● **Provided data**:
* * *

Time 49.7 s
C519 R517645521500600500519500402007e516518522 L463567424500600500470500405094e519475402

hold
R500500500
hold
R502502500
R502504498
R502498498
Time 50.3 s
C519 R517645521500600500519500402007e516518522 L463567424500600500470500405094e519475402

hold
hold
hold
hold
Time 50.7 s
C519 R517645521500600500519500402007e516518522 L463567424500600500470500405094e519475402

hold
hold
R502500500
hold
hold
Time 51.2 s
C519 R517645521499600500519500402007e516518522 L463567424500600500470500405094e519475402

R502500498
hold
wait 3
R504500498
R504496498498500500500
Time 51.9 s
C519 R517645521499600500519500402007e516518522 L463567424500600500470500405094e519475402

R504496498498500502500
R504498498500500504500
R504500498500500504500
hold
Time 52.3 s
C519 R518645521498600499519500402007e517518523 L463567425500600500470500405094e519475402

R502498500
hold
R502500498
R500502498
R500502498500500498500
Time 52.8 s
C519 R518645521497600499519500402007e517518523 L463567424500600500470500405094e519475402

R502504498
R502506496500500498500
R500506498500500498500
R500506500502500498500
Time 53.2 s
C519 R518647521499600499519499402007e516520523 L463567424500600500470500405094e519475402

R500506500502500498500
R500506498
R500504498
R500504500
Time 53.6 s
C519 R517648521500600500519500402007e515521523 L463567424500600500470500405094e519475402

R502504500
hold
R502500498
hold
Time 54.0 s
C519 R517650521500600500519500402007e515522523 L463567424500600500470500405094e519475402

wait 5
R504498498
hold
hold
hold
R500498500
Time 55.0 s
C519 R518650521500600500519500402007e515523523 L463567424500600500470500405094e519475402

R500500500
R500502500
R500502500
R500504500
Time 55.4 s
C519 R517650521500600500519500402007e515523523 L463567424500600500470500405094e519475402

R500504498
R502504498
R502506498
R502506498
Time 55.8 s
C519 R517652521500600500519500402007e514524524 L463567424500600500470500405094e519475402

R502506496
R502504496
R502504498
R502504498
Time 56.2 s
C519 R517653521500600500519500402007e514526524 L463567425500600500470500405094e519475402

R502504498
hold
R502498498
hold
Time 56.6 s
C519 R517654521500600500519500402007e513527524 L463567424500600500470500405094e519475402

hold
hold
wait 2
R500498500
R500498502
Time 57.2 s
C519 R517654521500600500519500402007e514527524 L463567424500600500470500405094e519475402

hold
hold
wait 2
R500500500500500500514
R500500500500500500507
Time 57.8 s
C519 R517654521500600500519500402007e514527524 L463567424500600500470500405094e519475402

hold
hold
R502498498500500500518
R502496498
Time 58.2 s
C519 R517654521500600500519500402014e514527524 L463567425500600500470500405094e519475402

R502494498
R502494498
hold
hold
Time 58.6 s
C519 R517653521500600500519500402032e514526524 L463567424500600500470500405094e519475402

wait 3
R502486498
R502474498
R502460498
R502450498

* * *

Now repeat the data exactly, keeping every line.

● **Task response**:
Time 49.7 s
C519 R517645521500600500519500402007e516518522 L463567424500600500470500405094e519475402

hold
R500500500
hold
R502502500
R502504498
R502498498
Time 50.3 s
C519 R517645521500600500519500402007e516518522 L463567424500600500470500405094e519475402

hold
hold
hold
hold
Time 50.7 s
C519 R517645521500600500519500402007e516518522 L463567424500600500470500405094e519475402

hold
hold
R502500500
hold
hold
Time 51.2 s
C519 R517645521499600500519500402007e516518522 L463567424500600500470500405094e519475402

R502500498
hold
wait 3
R504500498
R504496498498500500500
Time 51.9 s
C519 R517645521499600500519500402007e516518522 L463567424500600500470500405094e519475402

R504496498498500502500
R504498498500500504500
R504500498500500504500
hold
Time 52.3 s
C519 R518645521498600499519500402007e517518523 L463567425500600500470500405094e519475402

R502498500
hold
R502500498
R500502498
R500502498500500498500
Time 52.8 s
C519 R518645521497600499519500402007e517518523 L463567424500600500470500405094e519475402

R502504498
R502506496500500498500
R500506498500500498500
R500506500502500498500
Time 53.2 s
C519 R518647521499600499519499402007e516520523 L463567424500600500470500405094e519475402

R500506500502500498500
R500506498
R500504498
R500504500
Time 53.6 s
C519 R517648521500600500519500402007e515521523 L463567424500600500470500405094e519475402

R502504500
hold
R502500498
hold
Time 54.0 s
C519 R517650521500600500519500402007e515522523 L463567424500600500470500405094e519475402

wait 5
R504498498
hold
hold
hold
R500498500
Time 55.0 s
C519 R518650521500600500519500402007e515523523 L463567424500600500470500405094e519475402

R500500500
R500502500
R500502500
R500504500
Time 55.4 s
C519 R517650521500600500519500402007e515523523 L463567424500600500470500405094e519475402

R500504498
R502504498
R502506498
R502506498
Time 55.8 s
C519 R517652521500600500519500402007e514524524 L463567424500600500470500405094e519475402

R502506496
R502504496
R502504498
R502504498
Time 56.2 s
C519 R517653521500600500519500402007e514526524 L463567425500600500470500405094e519475402

R502504498
hold
R502498498
hold
Time 56.6 s
C519 R517654521500600500519500402007e513527524 L463567424500600500470500405094e519475402

hold
hold
wait 2
R500498500
R500498502
Time 57.2 s
C519 R517654521500600500519500402007e514527524 L463567424500600500470500405094e519475402

hold
hold
wait 2
R500500500500500500514
R500500500500500500507
Time 57.8 s
C519 R517654521500600500519500402007e514527524 L463567424500600500470500405094e519475402

hold
hold
R502498498500500500518
R502496498
Time 58.2 s
C519 R517654521500600500519500402014e514527524 L463567425500600500470500405094e519475402

R502494498
R502494498
hold
hold
Time 58.6 s
C519 R517653521500600500519500402032e514526524 L463567424500600500470500405094e519475402

wait 3
R502486498
R502474498
R502460498
R502450498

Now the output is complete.